偽書職人
レインとグランは、次の街へ向かっていた。
丘を越えた先に、
大きな都市が見え始める。
「でかいな。」
グランが呟いた。
「ラストライトに近いからですか。」
「違う。」
グランは即答した。
「ここは“書かれる街”だ。」
「書かれる?」
レインは首を傾げた。
グランは頷く。
「記録が集まる場所だ。」
「ラストライトの記録も?」
「全部だ。」
街に入ると、空気が変わった。
静かだった。
だが妙に重い。
本の匂いがする。
紙の匂い。
インクの匂い。
「変な街ですね。」
「昔からだ。」
グランは歩き続ける。
やがて一軒の建物の前で止まった。
看板には何も書かれていない。
ただ古びた扉だけがある。
「ここか。」
グランが言った。
扉を開ける。
中は本で埋まっていた。
壁も床も本だった。
その中央に、男が座っていた。
年齢は分からない。
目が異様に静かだった。
「来たか。」
男は顔も上げずに言った。
「久しぶりだな。」
グランが答える。
男は小さく笑った。
「また来たのか。」
「来るさ。」
グランは肩をすくめる。
レインは周囲を見渡した。
すべての本にタイトルがある。
だが中身は見えない。
いや、
“途中で止まっている”ように見えた。
「ここは何です。」
レインが聞いた。
男が初めて顔を上げる。
「記録だ。」
「何の。」
「世界の。」
淡々とした声だった。
レインは理解できなかった。
「全部書いているんですか。」
「違う。」
男は首を振る。
「書いているのは“起きたこと”ではない。」
「じゃあ何を。」
男は少しだけ笑った。
「起きたことに“意味”を足している。」
レインは眉をひそめた。
「意味?」
「例えばだ。」
男は机から一冊の本を取る。
開く。
そこにはこう書かれていた。
『ラストライトを踏破した英雄は、世界を救った』
レインは息を止めた。
「それは事実ですか。」
男は静かに言う。
「事実ではない。」
「では嘘ですか。」
「違う。」
男は本を閉じる。
「人は“そうであってほしい形”で世界を覚える。」
レインは黙った。
グランが口を開く。
「お前は昔からそうだ。」
「そうだ。」
男は頷く。
「俺は“世界を完成させる”仕事をしている。」
「完成?」
レインが聞く。
男は本を撫でる。
「誰も最後まで見ない世界を。

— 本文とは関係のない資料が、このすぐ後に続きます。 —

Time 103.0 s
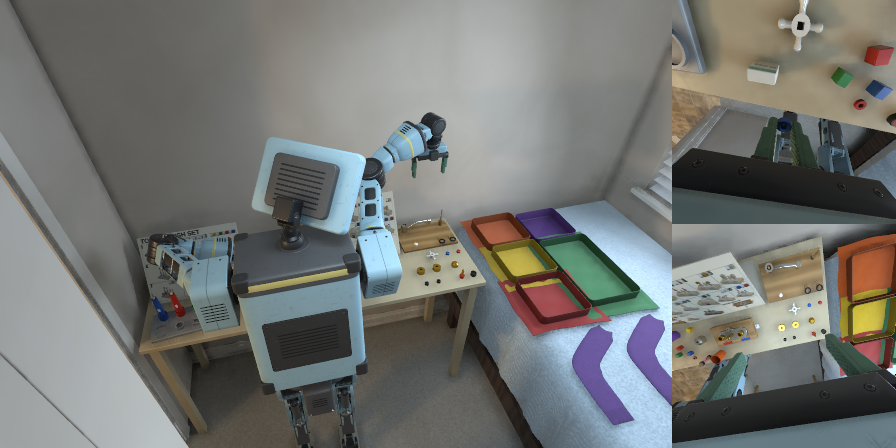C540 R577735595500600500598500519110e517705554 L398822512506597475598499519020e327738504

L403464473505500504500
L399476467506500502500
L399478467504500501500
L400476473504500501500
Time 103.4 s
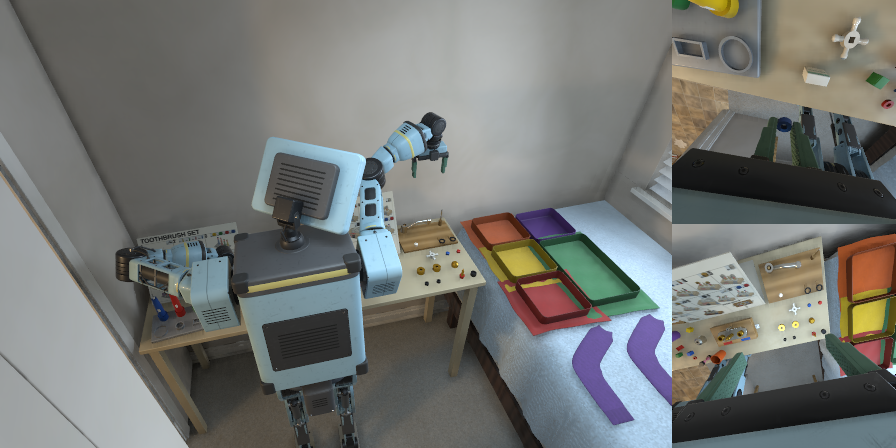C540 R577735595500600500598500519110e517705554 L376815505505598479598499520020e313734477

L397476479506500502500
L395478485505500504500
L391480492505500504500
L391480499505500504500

」
沈黙が落ちる。
レインは本棚を見た。
無数の未完成の世界。
「それは本物なんですか。」
レインは聞いた。
男は少しだけ間を置いて言った。
「本物かどうかは重要じゃない。」
「重要なのは。」
「読んだ奴が“そうだと思うか”だ。」
レインは言葉を失った。
そのときグランが笑った。
「お前も変わらんな。」
「お前もな。」
二人は短く笑う。
レインはその会話を理解できなかった。
だが一つだけ分かった。
この男もまた、
何かを“終わらせない”人間だ。
外に出ると空は暗くなっていた。
街の灯りが揺れる。
「変な街でしたね。」
レインが言う。
グランは頷く。
「だが必要だ。」
「何が。」
グランは少しだけ空を見た。
「誰かが物語を作らないと、
ラストライトもただの穴になる。」
レインは空を見上げた。
ラストライト。
まだ見ぬ終点。
その意味はまだ分からない。
ただ一つだけ。
この旅が、
ただの冒険ではない気がしていた。